The lesson is not “foundations do not matter”. They matter enormously. The lesson is sharper: foundations are not armor. They are capacity. And capacity can be exceeded.
Maturity is not immunity. It is capacity under conditions.
A system that was healthy at one arrival rate can become fragile at another.
Code generation was not the constraint
Theory of Constraints (TOC) starts with a hard question: what limits the system from achieving more of its goal right now?
The classic five focusing steps are:
Identify the system constraint.
Exploit the constraint using what already exists.
Subordinate everything else to the constraint.
Elevate the constraint if it still limits the system.
Repeat when the constraint moves, and avoid inertia.
TOC is explicit about the managerial move: identify the system constraint and improve that constraint, rather than optimizing every resource independently.
That is exactly the risk with AI-generated code.
It doesn’t matter how your workflow would look like
Option 1:
Option 2:
Option 3:
The review step is where many AI strategies fail. Subordination means that non-constraints should not run at maximum local efficiency. They should run in a way that supports the constraint. A non-bottleneck producing at full speed may look efficient on its own dashboard while damaging the whole system.
That is exactly the risk with AI-generated code.
If review is the constraint, increasing code generation mainly increases the review queue. If production stability is the constraint, increasing merged changes mainly increases risk exposure. If architectural understanding is the constraint, AI can help produce plausible changes faster than the organization can reason about their consequences.
The bottleneck does not care who wrote the code.
In TOC terms, a lot of AI-generated code is not throughput. It is inventory.
A pull request is not value. It is a claim on future judgment.
AI fed the bottleneck
Once we look through TOC, the Faros data becomes easier to interpret.
AI made it cheaper to start work. Developers touched more PRs per day, switched across more task contexts, restarted more work, and left more in-progress tasks inactive for seven or more days. Faros reports daily PR contexts per developer up 67.4%, daily task contexts up 17.7%, work restarts up 13.8%, and in-progress tasks with no PR or activity in the previous seven days up 26%.
That is not just “more activity”. It is a system where starting has become cheaper than finishing.
The pass in the restaurant fills up. The head chef now has to inspect more plates, with more ingredients, prepared faster, by a machine that does not know which orders were misunderstood. Some plates are fine. Some are almost fine. Some look fine until the first customer takes a bite.
Faros describes AI-generated code as often superficially convincing: idiomatic, well-named, and stylistically consistent with the surrounding codebase. The failures, when present, may be structural or logical, which means reviewers must reason about intent, not just scan for obvious mistakes.
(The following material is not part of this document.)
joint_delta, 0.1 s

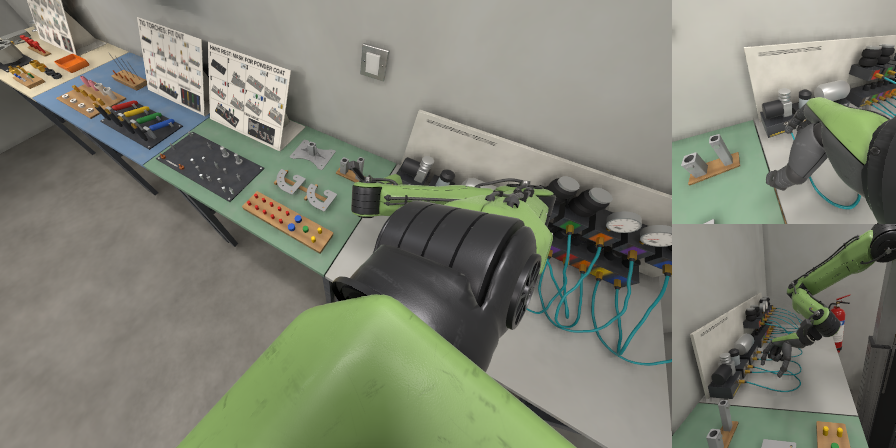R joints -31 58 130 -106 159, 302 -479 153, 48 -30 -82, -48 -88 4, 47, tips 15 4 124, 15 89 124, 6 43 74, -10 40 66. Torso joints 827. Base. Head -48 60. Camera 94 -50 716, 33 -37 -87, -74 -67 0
Faros calls this slow, expensive cognitive work, and says it falls heavily on senior engineers.
That is how the bottleneck gets fed.
Review is not a cleaning service for generated code. It is a scarce decision point in the system.
When generated work arrives too broad, too large, too under-tested, or too detached from intent, review becomes the warehouse where upstream quality problems are stored. A gate only works when the gatekeeper is not buried.
The wrong response is to say: “Add more review.”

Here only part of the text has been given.